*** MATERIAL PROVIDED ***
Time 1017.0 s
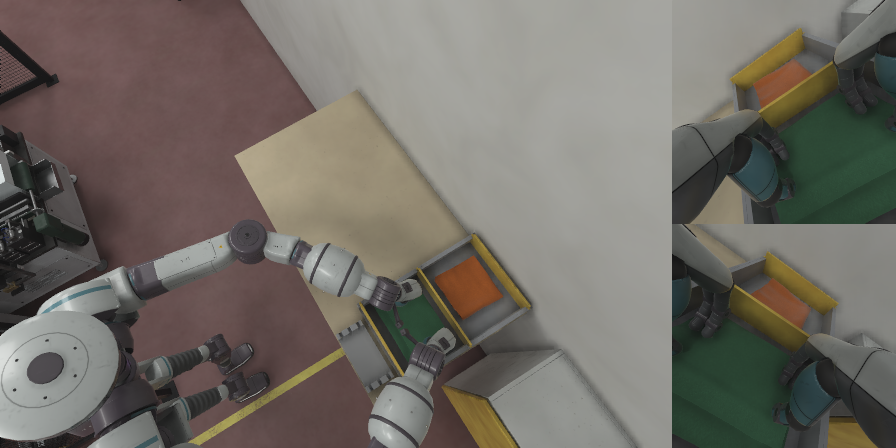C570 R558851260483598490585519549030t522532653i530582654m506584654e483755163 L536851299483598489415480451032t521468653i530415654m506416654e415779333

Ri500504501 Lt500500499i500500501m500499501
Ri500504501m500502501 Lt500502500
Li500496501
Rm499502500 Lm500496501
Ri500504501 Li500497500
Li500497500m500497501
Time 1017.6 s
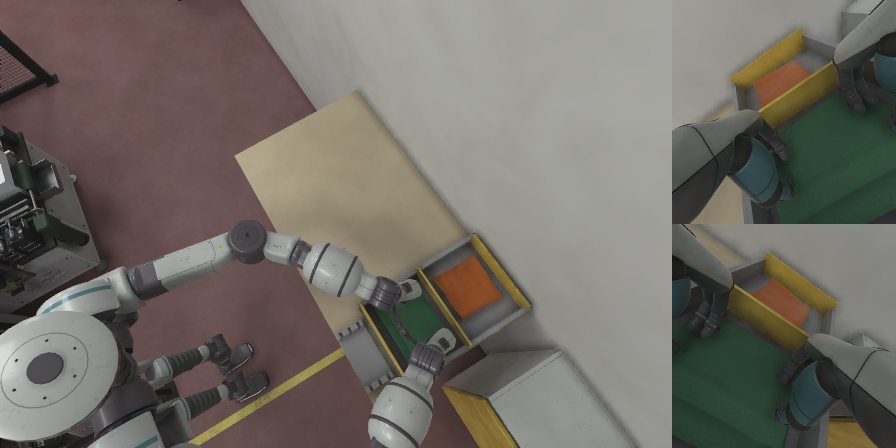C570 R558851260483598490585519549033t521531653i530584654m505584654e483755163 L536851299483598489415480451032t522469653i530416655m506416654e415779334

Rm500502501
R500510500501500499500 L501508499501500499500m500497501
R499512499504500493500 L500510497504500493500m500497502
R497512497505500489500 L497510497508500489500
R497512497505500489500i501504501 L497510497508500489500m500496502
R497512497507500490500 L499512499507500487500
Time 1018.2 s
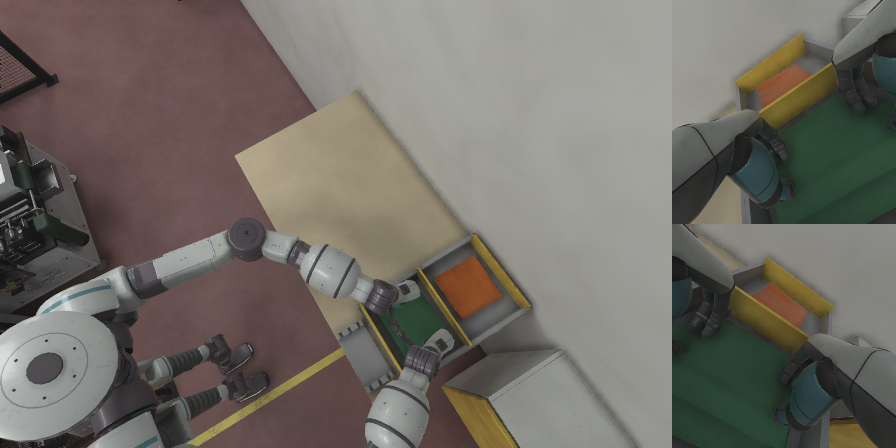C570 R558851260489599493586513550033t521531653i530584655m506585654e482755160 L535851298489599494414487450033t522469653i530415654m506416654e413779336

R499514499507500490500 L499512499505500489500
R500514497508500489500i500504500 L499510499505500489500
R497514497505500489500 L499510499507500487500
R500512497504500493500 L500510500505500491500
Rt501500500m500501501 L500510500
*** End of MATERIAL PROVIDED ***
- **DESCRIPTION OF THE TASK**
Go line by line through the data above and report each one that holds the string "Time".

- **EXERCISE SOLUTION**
Time 1017.0 s
Time 1017.6 s
Time 1018.2 s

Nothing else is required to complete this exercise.